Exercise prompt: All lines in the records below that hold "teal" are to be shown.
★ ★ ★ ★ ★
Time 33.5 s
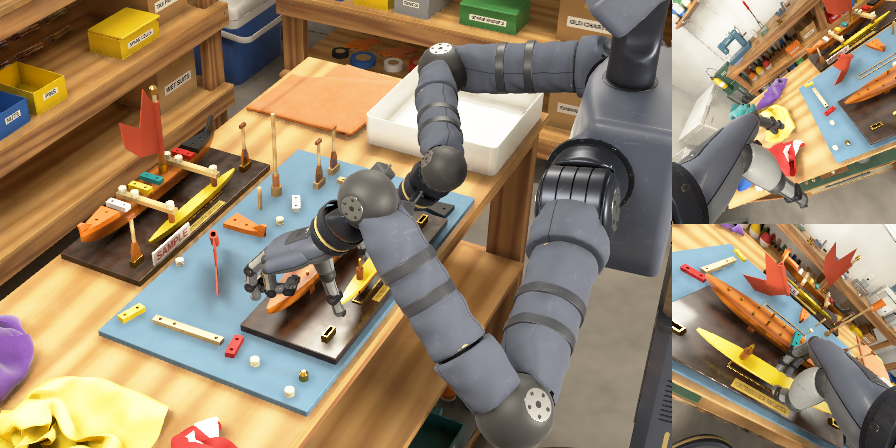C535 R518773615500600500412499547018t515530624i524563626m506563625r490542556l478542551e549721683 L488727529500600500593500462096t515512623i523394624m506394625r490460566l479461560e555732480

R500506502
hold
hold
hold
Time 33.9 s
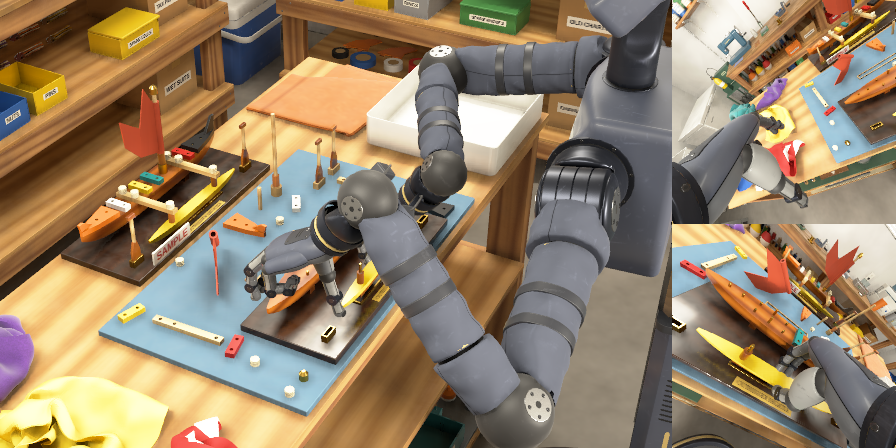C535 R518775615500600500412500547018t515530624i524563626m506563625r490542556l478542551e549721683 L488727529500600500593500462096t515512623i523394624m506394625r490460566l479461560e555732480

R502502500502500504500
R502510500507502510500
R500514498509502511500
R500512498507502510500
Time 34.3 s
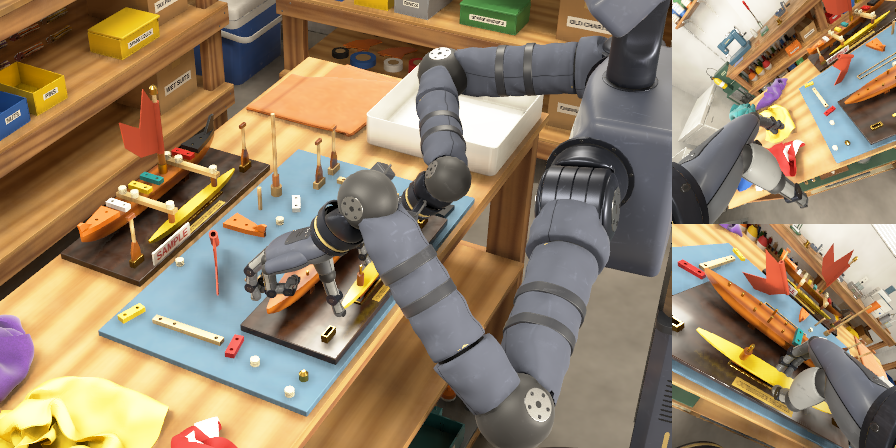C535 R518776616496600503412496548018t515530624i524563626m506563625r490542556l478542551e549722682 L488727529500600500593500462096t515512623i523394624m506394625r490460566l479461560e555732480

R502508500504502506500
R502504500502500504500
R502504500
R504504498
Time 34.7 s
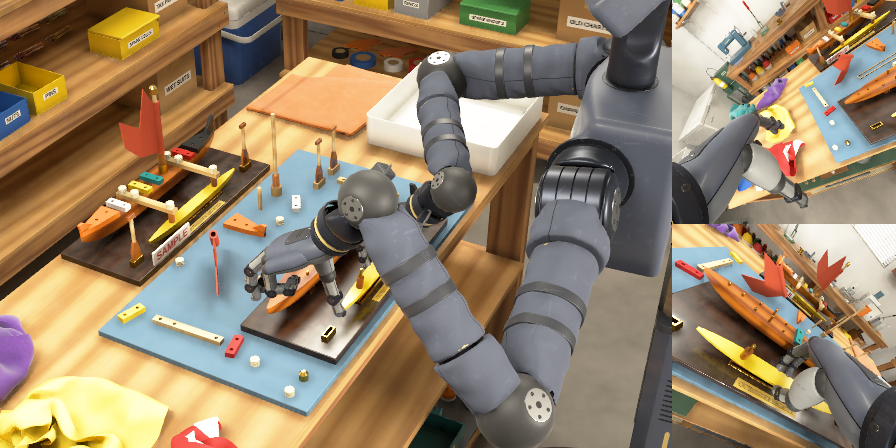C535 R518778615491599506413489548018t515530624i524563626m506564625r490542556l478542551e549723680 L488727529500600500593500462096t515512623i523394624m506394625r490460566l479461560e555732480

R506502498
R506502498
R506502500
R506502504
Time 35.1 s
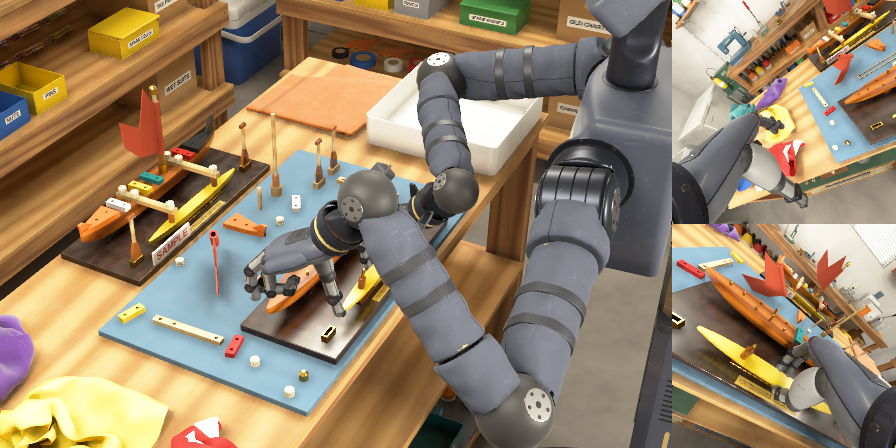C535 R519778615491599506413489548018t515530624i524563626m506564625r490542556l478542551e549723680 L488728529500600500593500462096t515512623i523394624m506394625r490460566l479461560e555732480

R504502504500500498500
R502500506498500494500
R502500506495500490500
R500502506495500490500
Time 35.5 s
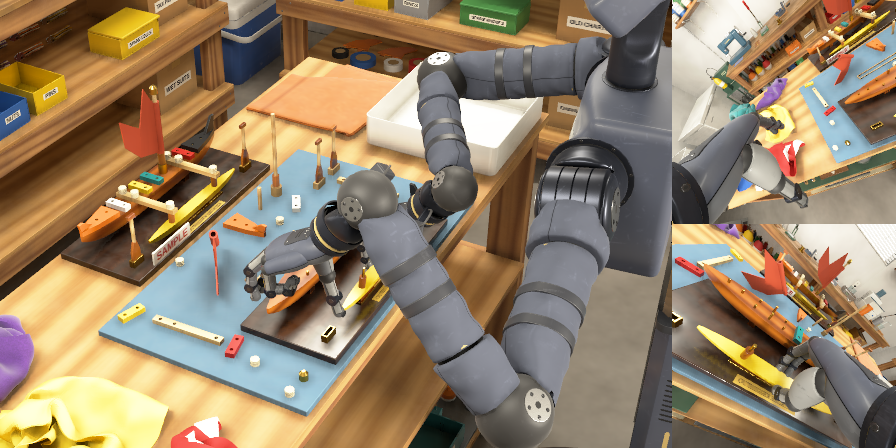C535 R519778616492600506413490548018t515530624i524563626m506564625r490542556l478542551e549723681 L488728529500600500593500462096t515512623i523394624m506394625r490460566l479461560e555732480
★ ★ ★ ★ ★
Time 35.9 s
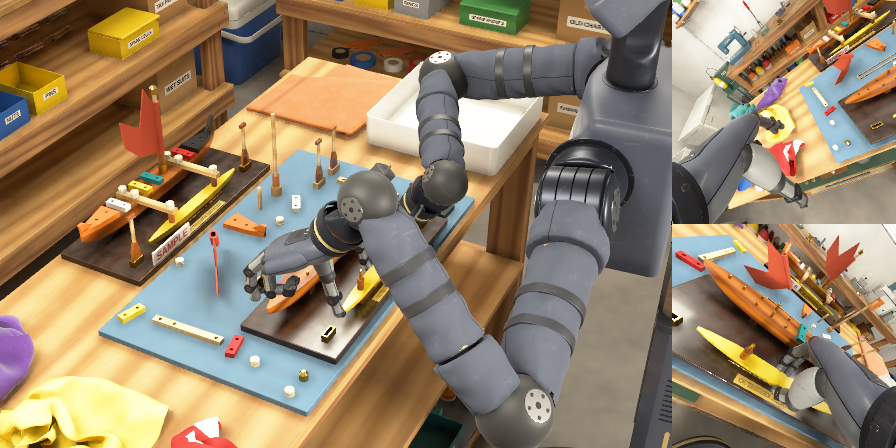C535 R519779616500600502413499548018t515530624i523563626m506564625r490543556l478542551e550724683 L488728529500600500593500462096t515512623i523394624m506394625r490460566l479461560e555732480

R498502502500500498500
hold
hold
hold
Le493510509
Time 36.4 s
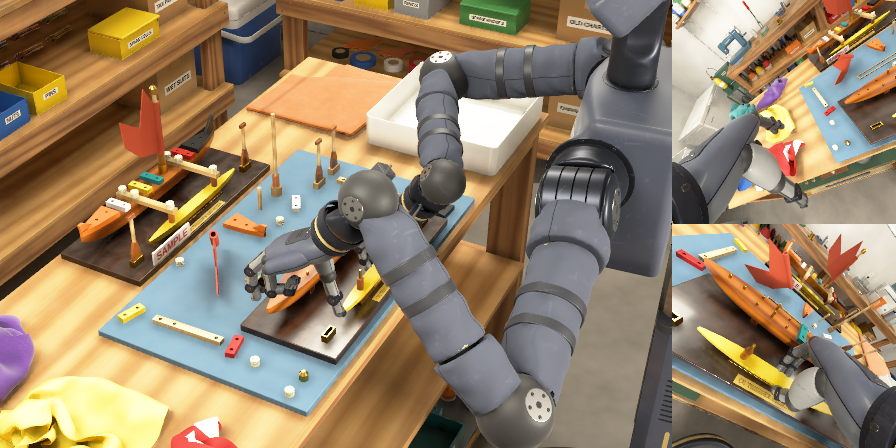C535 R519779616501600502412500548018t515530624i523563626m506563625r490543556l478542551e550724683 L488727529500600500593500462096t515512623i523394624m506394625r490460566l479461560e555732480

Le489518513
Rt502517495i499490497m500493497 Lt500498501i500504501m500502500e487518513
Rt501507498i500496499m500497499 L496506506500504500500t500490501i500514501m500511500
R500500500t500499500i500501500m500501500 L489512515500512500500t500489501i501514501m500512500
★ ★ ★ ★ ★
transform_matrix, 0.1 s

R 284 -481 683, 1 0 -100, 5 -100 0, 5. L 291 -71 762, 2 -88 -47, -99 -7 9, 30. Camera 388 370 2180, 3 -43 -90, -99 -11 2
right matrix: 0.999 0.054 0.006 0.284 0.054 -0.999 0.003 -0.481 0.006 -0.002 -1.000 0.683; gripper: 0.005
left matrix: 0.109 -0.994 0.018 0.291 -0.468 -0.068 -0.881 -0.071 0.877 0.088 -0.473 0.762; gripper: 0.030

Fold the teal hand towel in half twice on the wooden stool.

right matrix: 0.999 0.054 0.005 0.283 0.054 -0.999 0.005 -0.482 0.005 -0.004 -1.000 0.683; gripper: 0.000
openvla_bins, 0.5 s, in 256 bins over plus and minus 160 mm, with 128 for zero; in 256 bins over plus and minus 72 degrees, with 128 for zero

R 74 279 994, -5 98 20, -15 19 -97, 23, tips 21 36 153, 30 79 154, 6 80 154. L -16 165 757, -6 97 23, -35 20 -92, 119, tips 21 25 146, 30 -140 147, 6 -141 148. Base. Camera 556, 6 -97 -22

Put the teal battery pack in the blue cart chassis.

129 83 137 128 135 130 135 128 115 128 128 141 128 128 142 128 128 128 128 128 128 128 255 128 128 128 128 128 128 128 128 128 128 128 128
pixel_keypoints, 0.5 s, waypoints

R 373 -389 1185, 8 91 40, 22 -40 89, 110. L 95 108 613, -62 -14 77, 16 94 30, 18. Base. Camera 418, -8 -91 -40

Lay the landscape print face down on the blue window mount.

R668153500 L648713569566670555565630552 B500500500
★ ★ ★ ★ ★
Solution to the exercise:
Fold the teal hand towel in half twice on the wooden stool.
Put the teal battery pack in the blue cart chassis.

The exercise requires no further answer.